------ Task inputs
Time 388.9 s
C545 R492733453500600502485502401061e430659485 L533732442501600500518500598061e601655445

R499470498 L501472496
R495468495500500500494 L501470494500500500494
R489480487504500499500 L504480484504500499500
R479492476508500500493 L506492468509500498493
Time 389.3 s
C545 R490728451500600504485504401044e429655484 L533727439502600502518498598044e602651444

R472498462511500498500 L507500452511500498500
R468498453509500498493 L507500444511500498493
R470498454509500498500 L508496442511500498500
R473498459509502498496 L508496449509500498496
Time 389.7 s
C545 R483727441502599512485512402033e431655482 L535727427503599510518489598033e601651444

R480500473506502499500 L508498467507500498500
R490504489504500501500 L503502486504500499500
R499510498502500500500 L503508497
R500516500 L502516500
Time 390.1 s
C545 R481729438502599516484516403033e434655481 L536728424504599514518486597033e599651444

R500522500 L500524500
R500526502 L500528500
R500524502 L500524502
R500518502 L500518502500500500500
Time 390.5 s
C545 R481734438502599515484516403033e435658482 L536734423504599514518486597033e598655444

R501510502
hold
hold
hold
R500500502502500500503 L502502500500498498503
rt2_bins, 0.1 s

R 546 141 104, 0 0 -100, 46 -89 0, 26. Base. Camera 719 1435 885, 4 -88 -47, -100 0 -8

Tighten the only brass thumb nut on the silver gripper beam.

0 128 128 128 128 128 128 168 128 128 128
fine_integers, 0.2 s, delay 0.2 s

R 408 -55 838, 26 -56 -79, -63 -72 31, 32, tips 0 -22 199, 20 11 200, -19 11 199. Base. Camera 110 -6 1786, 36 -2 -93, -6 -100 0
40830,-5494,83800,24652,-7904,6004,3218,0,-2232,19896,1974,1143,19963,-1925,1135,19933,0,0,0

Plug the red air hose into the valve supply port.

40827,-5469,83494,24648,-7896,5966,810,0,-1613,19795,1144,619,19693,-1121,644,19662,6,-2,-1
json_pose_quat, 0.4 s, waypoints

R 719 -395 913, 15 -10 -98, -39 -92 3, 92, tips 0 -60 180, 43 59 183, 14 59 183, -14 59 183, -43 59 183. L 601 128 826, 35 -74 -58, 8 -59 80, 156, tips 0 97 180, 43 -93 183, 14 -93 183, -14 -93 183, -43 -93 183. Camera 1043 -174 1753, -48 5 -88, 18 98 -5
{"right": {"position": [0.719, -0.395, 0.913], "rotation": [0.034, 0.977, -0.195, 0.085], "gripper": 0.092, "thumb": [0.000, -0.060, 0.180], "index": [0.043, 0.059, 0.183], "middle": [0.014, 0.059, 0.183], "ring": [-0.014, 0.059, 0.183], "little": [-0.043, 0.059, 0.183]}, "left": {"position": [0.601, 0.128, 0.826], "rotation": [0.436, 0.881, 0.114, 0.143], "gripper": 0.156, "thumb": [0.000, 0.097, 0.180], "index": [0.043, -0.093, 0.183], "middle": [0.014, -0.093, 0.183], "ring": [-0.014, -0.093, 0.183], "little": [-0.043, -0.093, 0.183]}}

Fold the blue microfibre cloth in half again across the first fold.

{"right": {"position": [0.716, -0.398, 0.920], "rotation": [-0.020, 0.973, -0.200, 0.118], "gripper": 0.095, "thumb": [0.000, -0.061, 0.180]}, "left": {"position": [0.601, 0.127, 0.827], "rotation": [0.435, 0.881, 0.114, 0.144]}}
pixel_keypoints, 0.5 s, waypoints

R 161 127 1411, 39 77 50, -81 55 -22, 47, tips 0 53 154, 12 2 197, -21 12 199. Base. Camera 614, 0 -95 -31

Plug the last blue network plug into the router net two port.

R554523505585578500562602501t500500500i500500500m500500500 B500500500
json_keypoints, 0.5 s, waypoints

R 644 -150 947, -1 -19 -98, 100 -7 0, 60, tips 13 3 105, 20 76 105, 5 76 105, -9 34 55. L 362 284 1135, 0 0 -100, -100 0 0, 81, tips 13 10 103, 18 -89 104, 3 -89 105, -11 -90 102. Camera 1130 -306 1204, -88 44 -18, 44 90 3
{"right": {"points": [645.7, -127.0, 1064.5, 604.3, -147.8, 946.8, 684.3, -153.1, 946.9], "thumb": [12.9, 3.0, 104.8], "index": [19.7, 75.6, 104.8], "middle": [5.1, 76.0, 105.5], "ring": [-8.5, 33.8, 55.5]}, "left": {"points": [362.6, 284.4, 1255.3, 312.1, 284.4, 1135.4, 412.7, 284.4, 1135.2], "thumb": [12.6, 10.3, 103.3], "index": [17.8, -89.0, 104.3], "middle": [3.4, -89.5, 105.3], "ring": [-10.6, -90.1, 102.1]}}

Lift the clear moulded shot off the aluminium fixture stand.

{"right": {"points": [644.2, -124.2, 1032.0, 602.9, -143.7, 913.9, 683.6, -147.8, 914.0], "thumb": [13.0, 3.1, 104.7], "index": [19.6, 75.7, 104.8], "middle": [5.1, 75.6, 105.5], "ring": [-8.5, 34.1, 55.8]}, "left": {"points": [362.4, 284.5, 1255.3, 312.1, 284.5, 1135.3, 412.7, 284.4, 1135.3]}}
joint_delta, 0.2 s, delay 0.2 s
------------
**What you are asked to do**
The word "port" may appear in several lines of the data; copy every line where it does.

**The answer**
Plug the red air hose into the valve supply port.
Plug the last blue network plug into the router net two port.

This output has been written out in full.